When you have a data warehouse measured in petabytes, optimizing query performance is essential.
That is what led Facebook to create Presto, a distributed SQL query engine optimized for running ad-hoc interactive analytics queries against data sources ranging in size from gigabytes to petabytes. In late 2013, Facebook released Presto to the open source community under the Apache 2.0 license.
Presto allows you to query data where it lives, whether it's in Hive, Cassandra, Kafka, relational databases or even a proprietary data store. A single Presto query can combine data from multiple sources and provide responses in times ranging from sub-second to minutes.
Presto supports standard ANSI SQL, including complex queries, aggregations, joins and window functions. The engine was designed with a simple storage abstraction that makes it easy to provide SQL query capability against HDFS, other well-known data stores like HBase and even custom systems like the Facebook News Feed backend. Connectors provide interfaces for fetching metadata, getting data locations and accessing the data itself.

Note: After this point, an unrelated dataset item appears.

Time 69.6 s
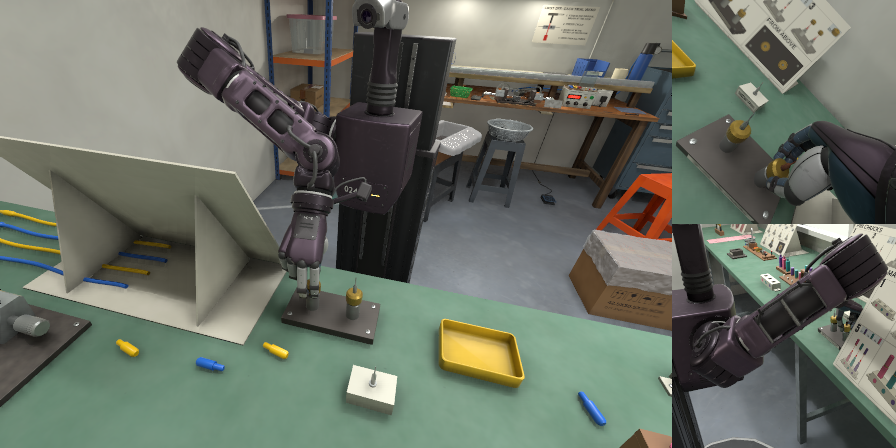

Why Netflix moved to Presto
Presto was rapidly adopted by companies like Netflix, Airbnb and Dropbox. Netflix, for instance, uses Presto to allow users from different organizations to query diverse data sets across expansive data ranges in its 10 petabyte data warehouse on Amazon S3. Facebook uses it internally to query its 300+ petabyte data warehouse.

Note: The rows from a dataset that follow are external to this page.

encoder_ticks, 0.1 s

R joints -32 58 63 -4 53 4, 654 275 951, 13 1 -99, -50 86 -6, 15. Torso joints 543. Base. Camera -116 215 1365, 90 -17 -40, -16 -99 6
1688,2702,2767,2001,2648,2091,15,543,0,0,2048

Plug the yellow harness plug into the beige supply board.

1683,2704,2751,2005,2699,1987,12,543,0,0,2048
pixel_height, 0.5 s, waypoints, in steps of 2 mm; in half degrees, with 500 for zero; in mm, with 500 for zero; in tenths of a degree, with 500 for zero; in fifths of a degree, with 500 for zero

Startup Argyle Data, which specializes in fraud detection and fraud analytics, particularly in the mobile networks space, is another example. Argyle uses deep packet inspection and machine learning to monitor live traffic from its customers, on the order of tens of millions of packets per second says Arshak Navruzyan, vice president of Product Management at Argyle. Apache Accumulo, an open source distributed key/value store created by the NSA, is used to store the raw data, while Presto is used to query it.
"The level of SQL functionality that's implemented in Presto I think is unprecedented in the Hadoop world," Navruzyan says. "They decoupled the distributed SQL query engine from the underlying data store. This was a really great design decision."
He notes that with a small design team, Argyle was able to integrate Presto with Accumulo in a matter of weeks.
"That says something about the openness and modularity of this architecture," he says.
But while Presto queries are fast, Facebook knew it could get more performance out of the engine.
"We are always pushing the envelope in terms of scale and performance," writes Dain Sundstrom, a Facebook software engineer and creator of Presto. "We have a large number of internal users at Facebook who use Presto on a continuous basis for data analysis. Improving query performance directly improves their productivity, so we thought through ways to make Presto even faster. We ended up focusing on a few elements that could help deliver optimal performance in the Presto query engine."
Those few elements were columnar reads, predicate pushdown and lazy reads.
Presto is a columnar query engine. For optimal performance, the reader should provide columns directly to Presto. But Presto's original Hive-based Optimized Row Columnar (ORC) file format reader provides data in row form, which Presto has to reorganize into columns.
Additionally, in ORC, the minimum and maximum value of each column is recorded per file, per stripe (about 1 million rows) and every 10,000 rows. For optimal performance the reader should skip segments that couldn't match the query predicate. When that doesn't work — for instance, if the data has a large number of distinct values and is well shuffled — the reader should employ lazy reads, in which it inspects the columns needed to evaluate the query filter and only reads other columns for segments that match the filter.
Building from the ground up
To answer these needs, Facebook initially worked on Hive 13, a vectorized ORC reader that provides columns instead of rows and can filter segments. Ultimately, though, Facebook engineers decided they needed to write a new ORC reader for Presto from the ground up.
"The decision to write a new ORC reader for Presto was not an easy one," Sundstrom says. "We spent a lot of time working with the Hive 13 vectorized reader and saw very good performance, but the code was not very mature. The vectorised reader did not support structs, maps or lists, and neither the row-oriented nor the column-oriented readers supported lazy reads. Additionally, at Facebook we use a fork of ORC named DWRF. The DWRF reader didn't support columnar reads or predicate pushdown, but it did support lazy reads. To get the speed we were looking for, we needed all three features, and by writing a new reader, we were able to create interfaces that work seamlessly with Presto."
The new Presto ORC reader supports both ORC and DWRF, exposes a columnar interface and supports predicate pushdown and lazy reads.
Sundstrom says that with terabyte-scale ZLIB compressed tables, the new Presto ORC reader achieved:
- 2-4x wall time and CPU time speedup over the old Hive-based ORC reader
- 2-4x wall time and CPU time speedup over the RCFile reader
- 1.3-5.8x wall time speedup (and comparable CPU time) over Impala Parquet
- A 4x+ speedup when lazy reads are utilized
- A 30x+ speedup when predicate pushdown is utilized